Preterm labour is the onset of regular uterine contractions with progressive cervical change (effacement and/or dilatation) occurring after the age of viability but before 37 completed weeks (i.e. before 36 weeks + 6 days) of gestation. Preterm birth is any delivery before 37 completed weeks.
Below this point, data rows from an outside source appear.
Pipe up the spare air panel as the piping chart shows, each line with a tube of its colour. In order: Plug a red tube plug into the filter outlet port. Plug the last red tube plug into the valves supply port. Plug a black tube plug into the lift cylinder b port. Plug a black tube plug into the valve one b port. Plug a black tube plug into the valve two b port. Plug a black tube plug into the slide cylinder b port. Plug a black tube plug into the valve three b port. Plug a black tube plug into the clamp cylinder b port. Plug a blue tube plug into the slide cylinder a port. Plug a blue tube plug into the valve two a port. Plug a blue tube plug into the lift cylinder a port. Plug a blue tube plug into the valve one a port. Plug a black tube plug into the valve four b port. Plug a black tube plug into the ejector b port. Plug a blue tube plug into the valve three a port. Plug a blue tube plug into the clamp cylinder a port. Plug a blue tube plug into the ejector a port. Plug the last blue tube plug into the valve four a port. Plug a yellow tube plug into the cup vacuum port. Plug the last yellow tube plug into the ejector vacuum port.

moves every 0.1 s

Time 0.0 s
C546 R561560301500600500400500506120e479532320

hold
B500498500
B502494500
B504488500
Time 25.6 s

Gestational-age subclassification (WHO) is heavily tested because corticosteroid and neuroprotection windows hinge on it:

Category	Gestational age	Notes
Late preterm	34 to <37 weeks	Largest group (~70–84%)
Moderate preterm	32 to <34 weeks
Very preterm	28 to <32 weeks
Extremely preterm	< 28 weeks	Highest mortality/morbidity

By clinical onset, preterm birth is divided into:

• Spontaneous (~70–80%): spontaneous preterm labour with intact membranes, or preterm premature rupture of membranes (PPROM).
• Indicated/iatrogenic (~20–30%): deliberate delivery for maternal or fetal indication (pre-eclampsia, IUGR with abnormal Dopplers, abruption).
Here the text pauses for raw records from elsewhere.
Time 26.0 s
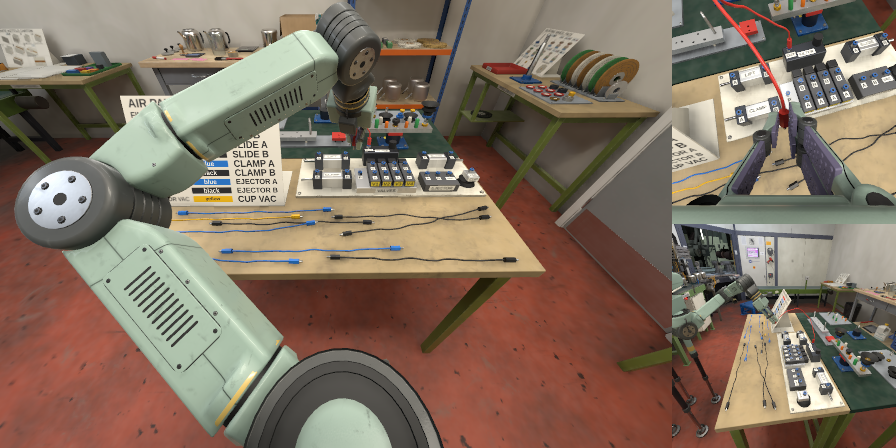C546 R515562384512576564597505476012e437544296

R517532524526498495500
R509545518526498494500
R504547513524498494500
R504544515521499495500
High-yield: The threshold is 37 completed weeks. The lower limit is the locally defined limit of viability (commonly quoted as ~24 weeks, or fetal weight ~500 g / 20 weeks for "abortion vs preterm" distinction). A delivery at 36 weeks 6 days is preterm; at 37 weeks 0 days it is term.

Etiology & risk factors

Preterm labour is a syndrome, not a single disease. Four principal pathways converge on a final common pathway of myometrial activation, cervical ripening and decidual–membrane activation:

1. Activation of the maternal/fetal hypothalamic–pituitary–adrenal (HPA) axis — stress, raising CRH and cortisol.
2. Inflammation/infection — the best-understood pathway; ascending genital tract infection releases cytokines (IL-1, IL-6, IL-8, TNF-α) and prostaglandins. Subclinical intra-amniotic infection is a leading cause of early spontaneous preterm labour.
3. Decidual haemorrhage — abruption, thrombin generation.
4. Pathological uterine distension — multiple pregnancy, polyhydramnios.

Major risk factors (the most testable single factor first):

High-yield: A prior spontaneous preterm birth is the strongest single risk factor; recurrence risk rises with the number and earliness of previous preterm births.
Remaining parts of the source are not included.